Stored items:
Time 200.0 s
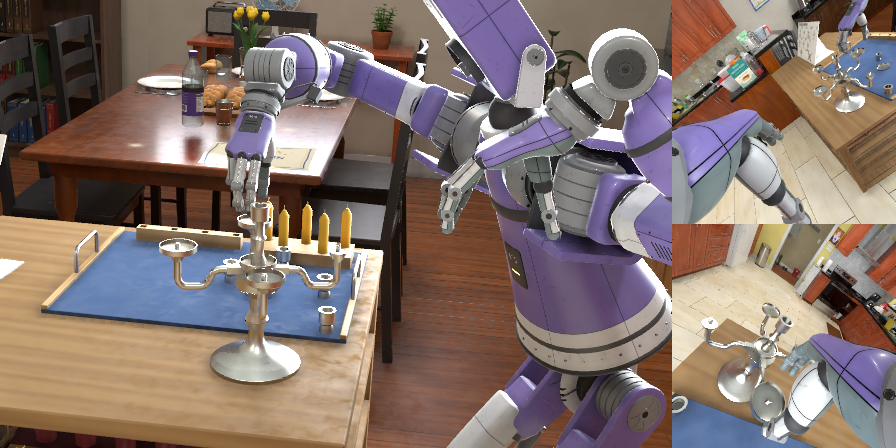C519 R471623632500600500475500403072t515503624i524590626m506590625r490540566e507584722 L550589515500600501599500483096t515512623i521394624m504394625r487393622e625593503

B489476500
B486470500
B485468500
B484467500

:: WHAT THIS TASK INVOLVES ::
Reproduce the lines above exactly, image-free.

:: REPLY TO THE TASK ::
Time 200.0 s
C519 R471623632500600500475500403072t515503624i524590626m506590625r490540566e507584722 L550589515500600501599500483096t515512623i521394624m504394625r487393622e625593503

B489476500
B486470500
B485468500
B484467500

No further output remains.